Guyana led the earlier republican movement in the Caribbean, cutting ties to the queen in 1970. Trinidad and Tobago followed in 1976, and Dominica in 1978. The last country anywhere to remove Elizabeth as head of state was Mauritius, in the Indian Ocean, in 1992.
“As in the 1970s in the Caribbean, there’s a new anger among younger people, not just about the predicament of people who happen to be Black in the United States but about the experience of people who are Black in their own societies,” said Drayton, who spent his childhood in Barbados.

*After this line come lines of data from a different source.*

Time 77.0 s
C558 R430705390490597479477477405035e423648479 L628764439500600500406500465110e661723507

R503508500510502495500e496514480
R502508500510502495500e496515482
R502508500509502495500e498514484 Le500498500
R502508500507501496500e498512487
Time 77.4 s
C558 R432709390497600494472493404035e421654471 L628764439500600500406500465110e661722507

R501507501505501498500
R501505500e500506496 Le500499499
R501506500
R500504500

The prime minister of Barbados, Mia Mottley, explicitly couched the move to abandon the
queen as head of state in terms of throwing off colonial shackles. In a speech prepared for the governorgeneral of Barbados, Sandra Mason, Mottley wrote: “The time has come to fully leave our colonial past behind. Barbadians want a Barbadian head of state.”

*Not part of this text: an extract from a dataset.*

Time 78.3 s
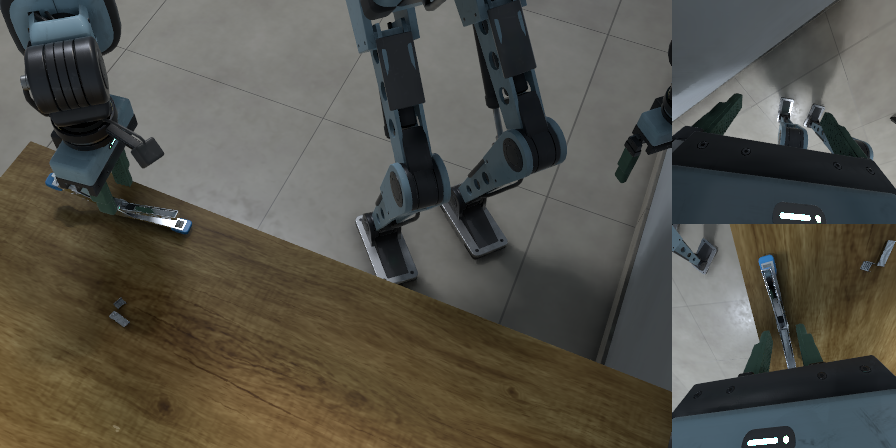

She invoked a line from Errol Walton Barrow, the first prime minister of Barbados after it declared independence from Britain in 1966, who warned his fellow citizens “against loitering on colonial premises.”
After Barbados declared its independence, it still retained Elizabeth as its head of state, as well as a governor- general who serves as her representative in the country. Barbados will remain a member of the Commonwealth — a loose organization of former colonies of the British Empire — with a Westminsterstyle parliament and prime minister.
Mottley, analysts note, has called for Britain and other former colonial powers to pay reparations to Barbados and its neighbors for the slave trade. Between 1627 and 1807, British ships carried thousands of Africans to the island, where they were put to work on vast sugar plantations in brutal conditions.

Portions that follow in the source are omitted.